Beauté et poésie contre l’hubris (démesure, arrogance) ? "La beauté de la nature nous enseigne l'harmonie, l'équilibre, la juste mesure qui font défaut dans le comportement humain (…) Investir dans la nature est pour moi un acte social " (Hulot) "Le seul sacrifice qui compte dans les sagesses orientales, c'est celui de l'ego, permettant à l'humain de comprendre qu'il fait partie de la nature, d'un tout (...) La beauté devrait être une priorité de l'éducation" (Lenoir). Avec l'ethnopsychiatre Tobie Nathan, peut-on penser que « Parfois la beauté est plus violente que la force ».

PS: J'aime la phrase de Charles-Ferdinand Ramuz "C'est parce que tout doit finir que tout est si beau". Ramuz refuserait-il à la beauté de nous aider à maintenir un monde vivable à long terme ? Il pensait plutôt, je crois, à nos trajectoires individuelles, à notre finitude et pas à celle de la biosphère.

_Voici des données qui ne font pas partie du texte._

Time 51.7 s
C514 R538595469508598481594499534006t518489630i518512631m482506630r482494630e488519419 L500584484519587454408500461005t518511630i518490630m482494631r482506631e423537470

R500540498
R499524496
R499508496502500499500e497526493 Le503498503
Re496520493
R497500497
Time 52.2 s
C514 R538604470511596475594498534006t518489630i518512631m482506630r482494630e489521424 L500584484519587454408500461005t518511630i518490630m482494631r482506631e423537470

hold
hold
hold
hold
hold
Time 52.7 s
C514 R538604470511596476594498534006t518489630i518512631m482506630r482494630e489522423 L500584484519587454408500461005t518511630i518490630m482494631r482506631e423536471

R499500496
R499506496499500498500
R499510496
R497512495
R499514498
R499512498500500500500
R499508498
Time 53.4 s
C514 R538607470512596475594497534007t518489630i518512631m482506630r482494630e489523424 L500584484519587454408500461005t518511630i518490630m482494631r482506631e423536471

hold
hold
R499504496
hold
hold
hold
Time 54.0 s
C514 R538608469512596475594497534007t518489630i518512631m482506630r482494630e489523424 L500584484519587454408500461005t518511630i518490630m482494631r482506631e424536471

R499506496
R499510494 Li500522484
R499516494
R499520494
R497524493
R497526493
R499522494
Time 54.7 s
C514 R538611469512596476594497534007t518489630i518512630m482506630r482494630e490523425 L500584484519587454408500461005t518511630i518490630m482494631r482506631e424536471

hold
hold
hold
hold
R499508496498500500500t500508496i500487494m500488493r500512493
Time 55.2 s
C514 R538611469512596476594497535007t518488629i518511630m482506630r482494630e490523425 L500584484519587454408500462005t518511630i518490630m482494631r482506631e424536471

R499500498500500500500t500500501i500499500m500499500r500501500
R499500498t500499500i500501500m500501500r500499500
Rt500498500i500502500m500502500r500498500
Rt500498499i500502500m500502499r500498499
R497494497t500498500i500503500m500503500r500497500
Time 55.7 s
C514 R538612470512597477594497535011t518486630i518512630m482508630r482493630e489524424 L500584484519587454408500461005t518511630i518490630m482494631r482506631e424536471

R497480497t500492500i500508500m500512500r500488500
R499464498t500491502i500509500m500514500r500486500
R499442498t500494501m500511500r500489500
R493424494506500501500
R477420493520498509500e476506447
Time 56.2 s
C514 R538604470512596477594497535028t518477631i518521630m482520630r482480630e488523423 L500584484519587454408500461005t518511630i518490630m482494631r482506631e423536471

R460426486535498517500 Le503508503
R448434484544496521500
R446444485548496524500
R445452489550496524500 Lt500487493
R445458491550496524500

  1. Hulot et F. Lenoir. D’un monde à l’autre – Le temps des consciences. Paris : Fayard, 2020.
  2. Morin E. Pour une politique de civilisation. Paris: Arléa , 2002, pages 52 et 75.

 

12/12/2021

Animal (film et livre)

Il faut voir le film Animal, de Cyril Dion, récemment sorti sur les écrans.
 
Formidable pour ne pas dire  exceptionnel, avec en prime deux remarquables jeunes gens (16 ans), la Britannique Bella et Vipulan, Français de la région parisienne d'origine srilankaise.
 
Trop de travail de décrire ou résumer, allez voir. Des moments déprimants sur l'état de la planète, mais beaucoup d'autres tonifiants, encourageants, engageants.
 
Un mot de Bella, dans une discussion un peu philosophique (je garantis le sens, pas les termes exacts): "La croissance illimitée, en médecine (en physiopathologie) on appelle ça cancer; en politique et économie on appelle ça progrès". Pourquoi est-ce si difficile à faire comprendre ? La question à des milliards de dollars...
 
Dans la scène de conclusion, la même Bella: " J'ai pensé quand j'ai été choisie pour ce film que j'allais découvrir beaucoup de choses passionnantes sur la nature, les animaux, etc. Mais, peut-être que c'est le plus important, j`ai appris beaucoup de choses sur nous les humains".
 
Et puis, dans des "lancements" avant le début du film, à propos des grandes explorations: "Oui, tout ce que les explorateurs et scientifiques ont découvert au cours des derniers siècles et particulièrement des dernières décennies, c'est incroyable, cela a apporté des quantités de connaissances nouvelles et passionnantes sur le monde où nous vivons. Aujourd'hui toutefois, ce n'est pas de plus connaître qui est essentiel, c'est de porter un autre regard."